The reader should also bear the following in mind:
1. Chinese texts seldom use personal pronouns, except for the first person. Instead, the common form of address is to use terms denoting kinship, social status, or official position. To make the text more readable, we have often emended these to simple pronouns, except in cases where they specify a key relationship of the speaker to the person being addressed.
2. We use serial periods to denote missing or blurred text. We do not include the actual character count of words missing. The reader who desires to investigate the number of characters missing or putative reconstructions of text should consult the annotations of Zheng Qian 1962, Xu Qinjun 1980, and Ning Xiyuan 1988.
3. We have attempted to follow the original printed edition or manuscript copy as closely as possible. This means that spoken text that is in smaller characters (often set flush right in the column) in the original is rendered in smaller type and placed apart from the lyrics of the aria (as shown in the preceding example).
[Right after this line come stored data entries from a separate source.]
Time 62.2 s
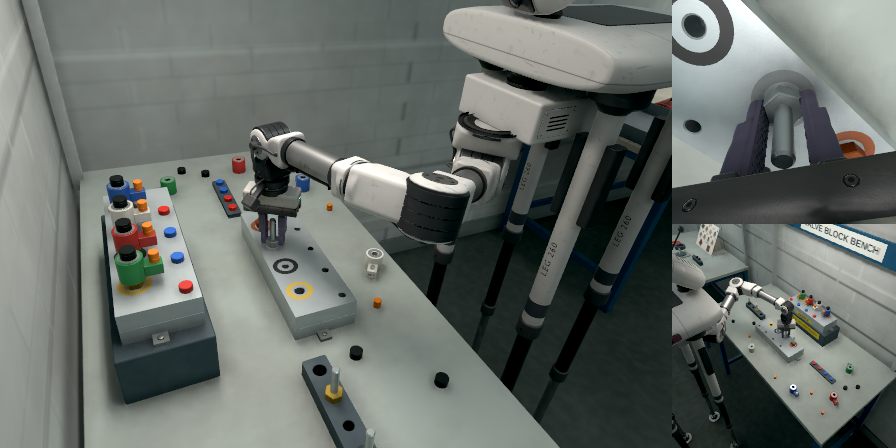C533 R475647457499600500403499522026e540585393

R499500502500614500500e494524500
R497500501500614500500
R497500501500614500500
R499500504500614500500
The text in smaller characters is either speech inserted between lines as part of the song or padding words (chenzi; see the introduction). Zang Maoxun’s text does not mark padding words, and we have, as he has, made them part of the lines of the arias, maintaining their original size.
4. The jing role includes both comics and villains. We have identified the jing role in the dramatis personae contextually as either a comic or a villain. Ming editors introduced a role type unknown in the earlier editions, the chou丑, which we have translated as “clown.”
5. Finally, it should be noted that the fourteenth-century Yuan texts do not use the stage direction “sing” in their texts. This is because these are role texts written for only one actor to use and therefore omit the redundant stage direction.